You’re not listening to the advice people are giving you. Broodiness won’t feed or clothe your child. And that’s what you’ll get, a child, then a teenager. They don’t stay tiny, immobile and docile for long.

I hope he’s using condoms religiously.

Fucket · 08/04/2020 14:10

If I were you I would
A) wait until the Coronavirus vaccine has been introduced and we know the extent of the devastation recent events have caused our economy, and whether it impacts on your boyfriend and your mortgage. Healthcare provision including maternity care are being affected.
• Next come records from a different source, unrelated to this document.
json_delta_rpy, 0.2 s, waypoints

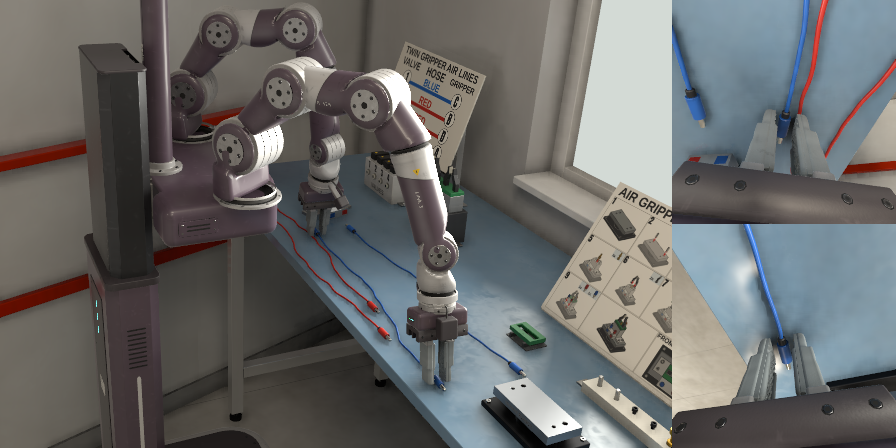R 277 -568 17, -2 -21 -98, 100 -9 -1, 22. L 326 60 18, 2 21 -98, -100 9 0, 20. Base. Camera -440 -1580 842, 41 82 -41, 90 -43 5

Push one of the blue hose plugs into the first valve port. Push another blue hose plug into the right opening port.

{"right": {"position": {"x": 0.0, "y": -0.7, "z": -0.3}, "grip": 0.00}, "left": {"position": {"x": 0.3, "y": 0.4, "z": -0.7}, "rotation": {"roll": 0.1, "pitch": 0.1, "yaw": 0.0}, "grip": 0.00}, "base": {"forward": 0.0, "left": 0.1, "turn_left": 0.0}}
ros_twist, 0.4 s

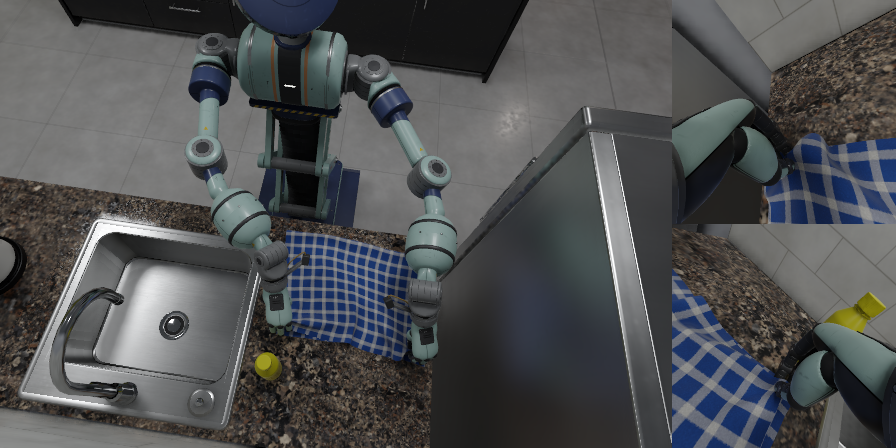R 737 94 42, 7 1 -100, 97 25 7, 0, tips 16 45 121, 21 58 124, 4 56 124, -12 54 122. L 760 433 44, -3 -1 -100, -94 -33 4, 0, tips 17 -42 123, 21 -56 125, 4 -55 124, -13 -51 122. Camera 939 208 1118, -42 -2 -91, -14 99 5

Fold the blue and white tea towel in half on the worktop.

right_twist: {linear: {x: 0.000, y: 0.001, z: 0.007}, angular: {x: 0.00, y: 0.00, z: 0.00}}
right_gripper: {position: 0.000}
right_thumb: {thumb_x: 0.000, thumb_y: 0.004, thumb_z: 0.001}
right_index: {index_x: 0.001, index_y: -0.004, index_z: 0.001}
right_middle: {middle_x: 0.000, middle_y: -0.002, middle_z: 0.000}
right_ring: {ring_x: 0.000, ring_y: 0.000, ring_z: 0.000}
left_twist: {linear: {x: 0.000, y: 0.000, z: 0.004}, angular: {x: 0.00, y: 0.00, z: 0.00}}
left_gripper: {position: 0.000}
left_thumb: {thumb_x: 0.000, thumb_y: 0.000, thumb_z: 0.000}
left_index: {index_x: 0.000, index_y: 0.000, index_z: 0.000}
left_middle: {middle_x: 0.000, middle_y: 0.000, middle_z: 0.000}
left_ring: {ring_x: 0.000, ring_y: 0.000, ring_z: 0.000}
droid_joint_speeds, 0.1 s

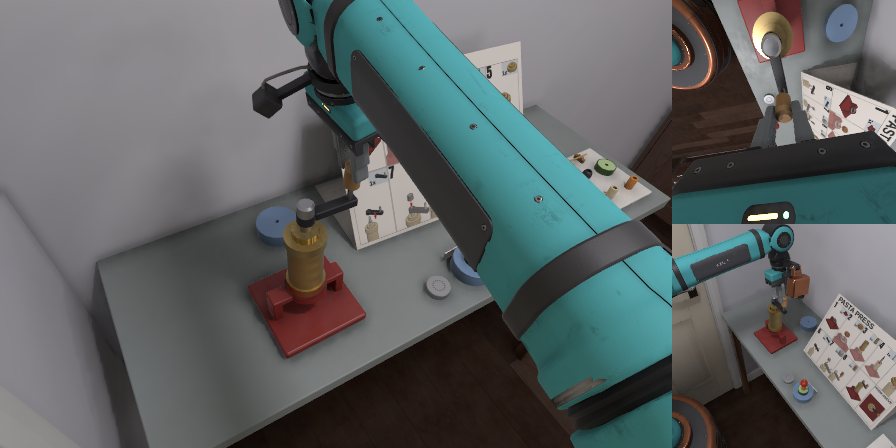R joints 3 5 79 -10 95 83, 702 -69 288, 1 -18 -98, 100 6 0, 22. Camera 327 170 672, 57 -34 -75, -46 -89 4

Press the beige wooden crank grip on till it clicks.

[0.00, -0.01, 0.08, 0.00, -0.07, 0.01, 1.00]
What happens if you, your boyfriend or baby get sick (for whatever reason)?
B) find a job and pay off my debt and show your boyfriends family you are not a sponge hoping to get pregnant and looking for the easy life.
C) build up a buffer of savings, to pay for the costs your baby/child is going to need over the next 18 years. And also to help in a crisis.
D) get married even if a cheap registry office affair.

You need to think beyond being pregnant and holding a baby in your arms, they soon grew and costs spiral. Do you want your child to eat well as they grow up? Have holidays, nice toys, days out, new shoes and clothes or do you want to clad them in second hand clothes until they are 18?
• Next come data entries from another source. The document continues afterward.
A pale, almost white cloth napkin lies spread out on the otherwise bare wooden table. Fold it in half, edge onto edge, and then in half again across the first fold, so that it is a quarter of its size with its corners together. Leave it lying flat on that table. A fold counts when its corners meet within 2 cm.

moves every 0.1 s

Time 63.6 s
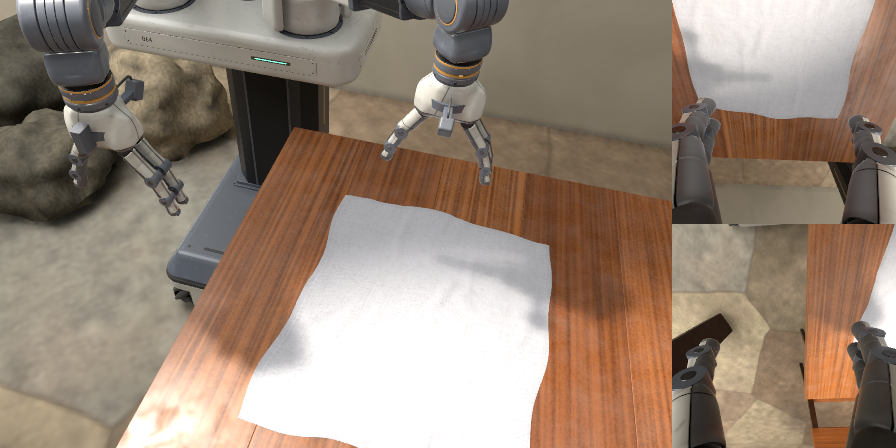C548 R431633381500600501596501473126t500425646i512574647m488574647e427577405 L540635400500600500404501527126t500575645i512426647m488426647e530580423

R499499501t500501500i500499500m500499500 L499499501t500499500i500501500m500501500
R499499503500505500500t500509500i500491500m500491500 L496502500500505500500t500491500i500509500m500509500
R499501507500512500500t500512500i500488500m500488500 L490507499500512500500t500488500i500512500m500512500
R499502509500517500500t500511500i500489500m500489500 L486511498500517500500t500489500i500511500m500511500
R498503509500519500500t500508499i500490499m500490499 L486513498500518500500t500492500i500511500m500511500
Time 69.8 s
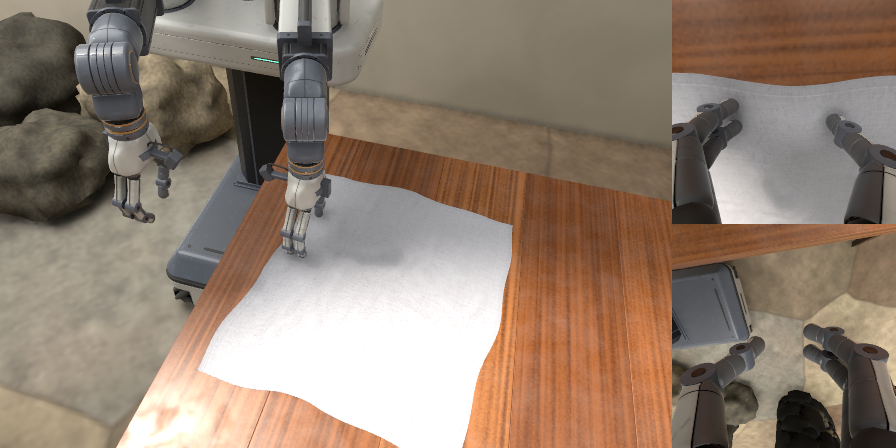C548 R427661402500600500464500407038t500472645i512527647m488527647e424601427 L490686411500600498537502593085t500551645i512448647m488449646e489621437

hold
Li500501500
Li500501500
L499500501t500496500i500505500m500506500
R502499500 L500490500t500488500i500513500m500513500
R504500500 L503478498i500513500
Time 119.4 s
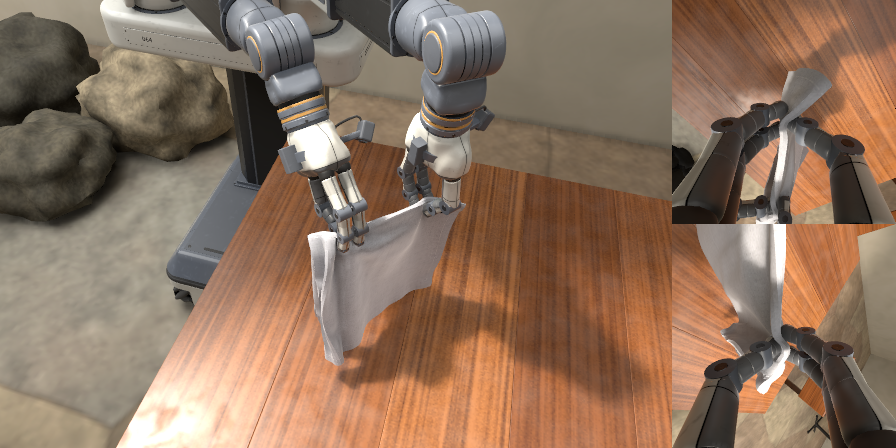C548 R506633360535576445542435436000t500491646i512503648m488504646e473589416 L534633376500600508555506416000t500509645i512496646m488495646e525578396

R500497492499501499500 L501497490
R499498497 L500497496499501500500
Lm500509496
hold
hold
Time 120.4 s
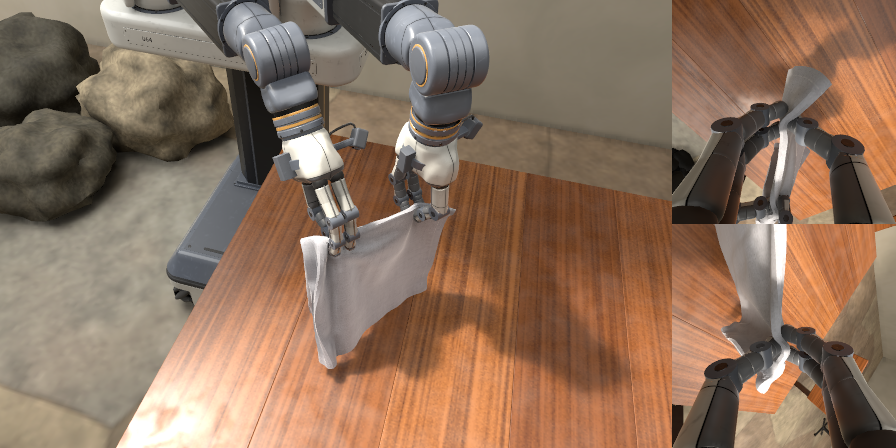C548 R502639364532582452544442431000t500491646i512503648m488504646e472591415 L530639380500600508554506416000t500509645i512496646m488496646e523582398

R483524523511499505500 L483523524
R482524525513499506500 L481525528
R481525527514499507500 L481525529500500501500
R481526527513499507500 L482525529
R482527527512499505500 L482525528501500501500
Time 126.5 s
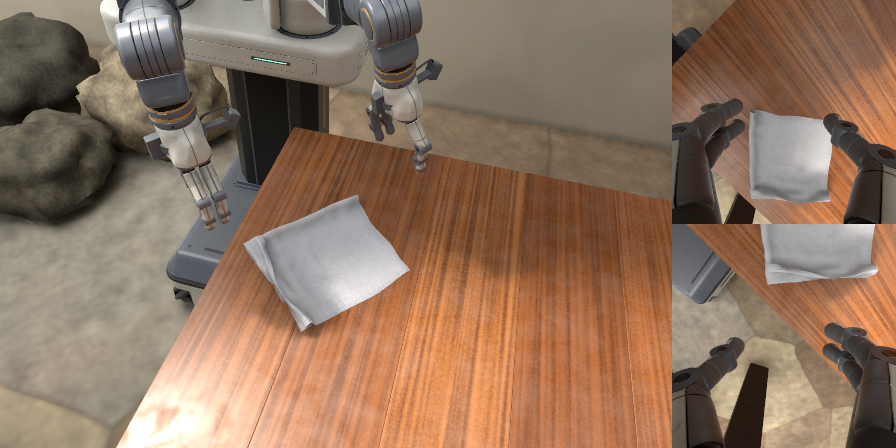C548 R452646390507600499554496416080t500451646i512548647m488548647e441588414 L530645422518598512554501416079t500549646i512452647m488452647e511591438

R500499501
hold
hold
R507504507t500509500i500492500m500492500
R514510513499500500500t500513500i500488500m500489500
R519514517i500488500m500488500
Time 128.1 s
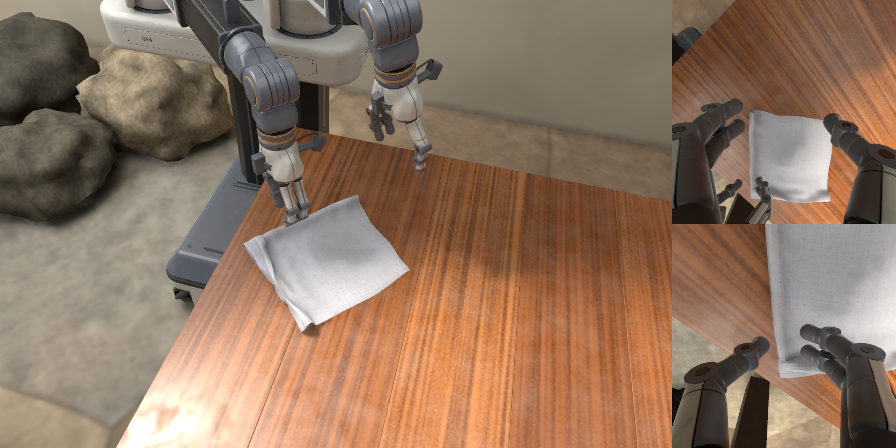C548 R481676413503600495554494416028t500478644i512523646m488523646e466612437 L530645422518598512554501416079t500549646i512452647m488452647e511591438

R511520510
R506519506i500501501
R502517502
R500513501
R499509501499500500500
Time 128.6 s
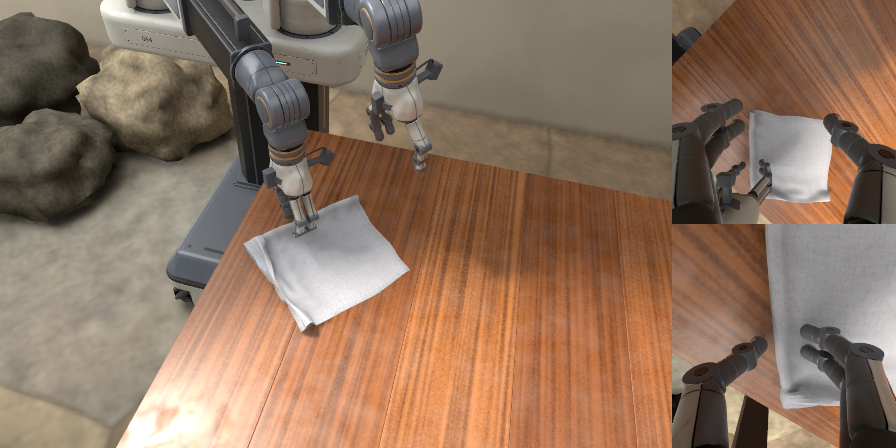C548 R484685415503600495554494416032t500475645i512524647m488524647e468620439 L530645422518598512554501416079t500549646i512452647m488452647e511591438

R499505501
Giganticshark · 08/04/2020 14:12

If you aren't claiming benefits or working how do you pay off your debts each month? Are you applying for any job? I work in a supermarket and the benefits are fantastic, especially as a parent, great hours, discount, maternity pay etc. Are you trained at anything specific?
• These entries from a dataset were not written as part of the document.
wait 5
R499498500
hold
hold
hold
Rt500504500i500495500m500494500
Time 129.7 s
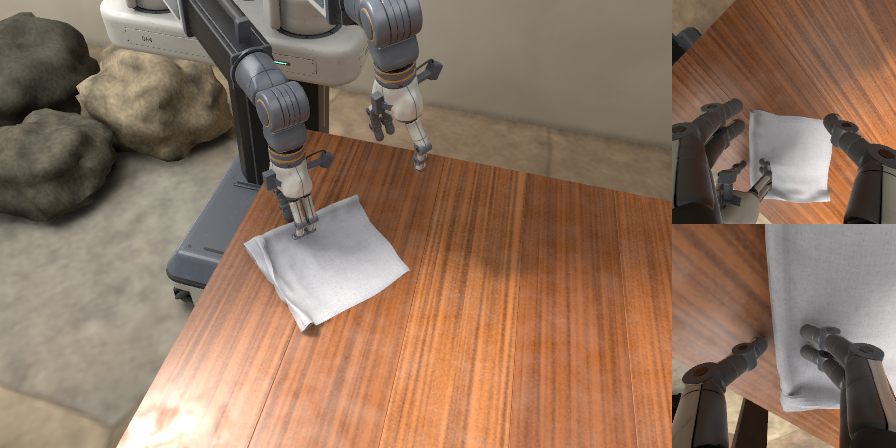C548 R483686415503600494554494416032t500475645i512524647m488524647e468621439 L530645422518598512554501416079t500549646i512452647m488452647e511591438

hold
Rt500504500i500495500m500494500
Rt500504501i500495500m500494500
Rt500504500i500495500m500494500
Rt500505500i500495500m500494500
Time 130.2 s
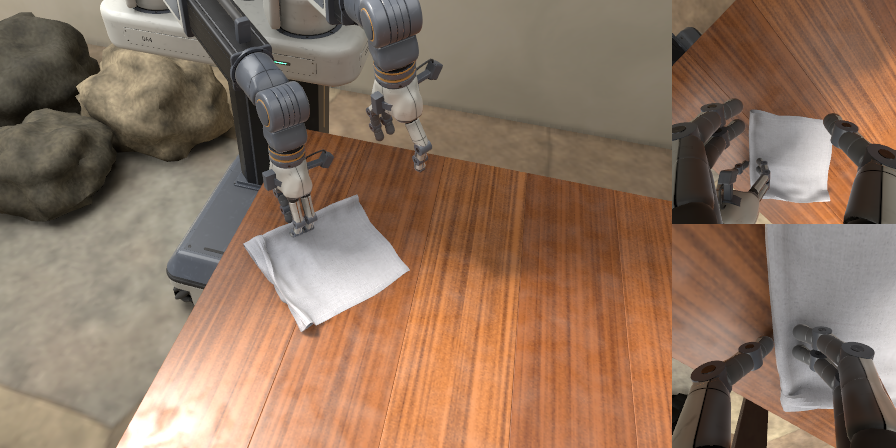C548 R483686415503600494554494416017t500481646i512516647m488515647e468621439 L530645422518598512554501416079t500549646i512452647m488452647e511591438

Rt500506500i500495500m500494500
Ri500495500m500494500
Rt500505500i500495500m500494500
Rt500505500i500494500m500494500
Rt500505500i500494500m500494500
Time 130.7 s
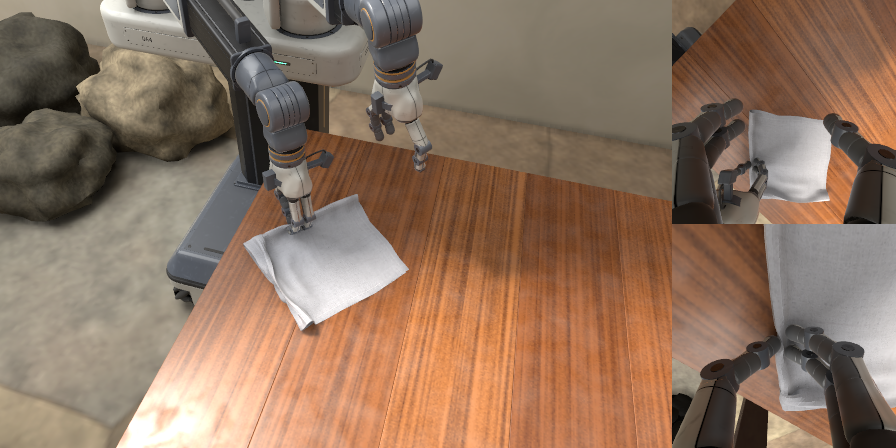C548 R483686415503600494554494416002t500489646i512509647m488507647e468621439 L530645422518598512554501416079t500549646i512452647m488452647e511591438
Please do not suggest to him that his 10k gets spent on a wedding and baby. That's his money and he shouldn't feel obliged to pay for these things. It could cause resentment. Debts paid and essentials are far more important

TheArchSorcererofContwaraburg · 08/04/2020 14:14

My family are really supportive of me having a baby but his family aren't as supportive. I do want us to get married and we were engaged once but I broke it off in anger. It took us time to get back on track but we did and I feel really close to him.

I can't imagine why? Hmm His girlfriend is a total sponge and layabout who wants to couch at home churning out babies whilst he grafts away trying to keep the wolf from the door. Being a SAHP when you're unmarried is also beyond foolish. You just want to take, take, take - suggesting he use a load of money to spunk on a wedding, get him in debt to pay off yours. I hope he wises up about you or it's a wind up. I can only imagine what the response would be if a woman posted about a similar boyfriend, people would tell her unequivocally he was a loser cocklodger, to use bulletproof contraception and to get rid of him pronto.